Other denominations also celebrate Christmas in various parts of the city, though in the Orthodox and Armenian church calendars, Christmas comes in January.
The wall and unrest
The Israeli separation wall is part of a project begun in 2002 during the second Palestinian intifada, or uprising, that is to extend around 700 kilometres (450 miles) once completed. It is a stark symbol of the occupation for Palestinians, and in Bethlehem, where it has been covered by graffiti and “street art”, it has become a gathering place for militants from all over the globe.
Pope Francis visited the site in May 2014, laying his hands on the wall and celebrating Mass in Manger Square.
Bethlehem has suffered meanwhile from the intifada unrest and a clampdown by Israeli security forces. In 2002, armed Palestinian fighters holed up in the Church of the Nativity for 38 days.

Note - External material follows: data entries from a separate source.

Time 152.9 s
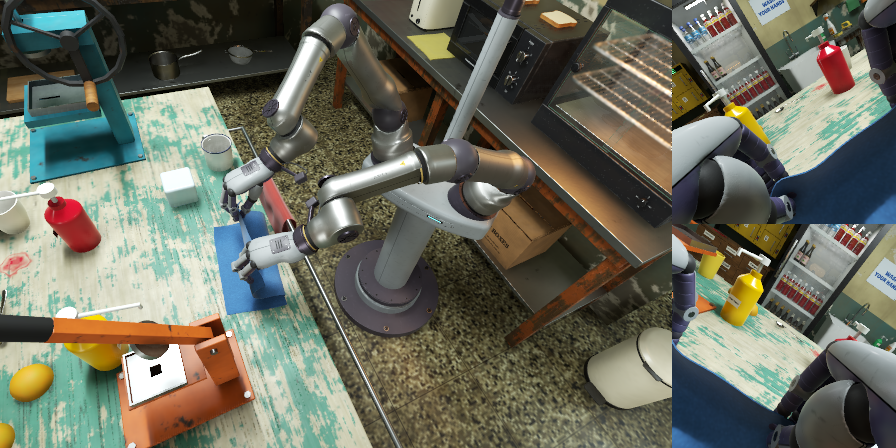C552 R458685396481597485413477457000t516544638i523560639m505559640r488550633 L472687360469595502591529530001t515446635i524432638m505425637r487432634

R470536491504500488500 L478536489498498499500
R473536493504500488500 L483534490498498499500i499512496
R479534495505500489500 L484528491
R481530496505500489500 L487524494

Main tourist site in Palestinian territories
The district of Bethlehem, home to about 210,000 Palestinians, includes the city of Bethlehem, which has a population of 32,000. Other major towns are Beit Jala and Beit Sahour, in addition to some 30 villages and three refugee camps.
Although the population was predominantly Christian a half century ago, it is now predominantly Muslim, but Christians are still present in key economic sectors.
Tourism is the biggest economic activity, with the Church of the Nativity drawing some two million pilgrims each year.
Last year however, the number of visitors slumped amid violence and protests in the region that left around 150 people dead.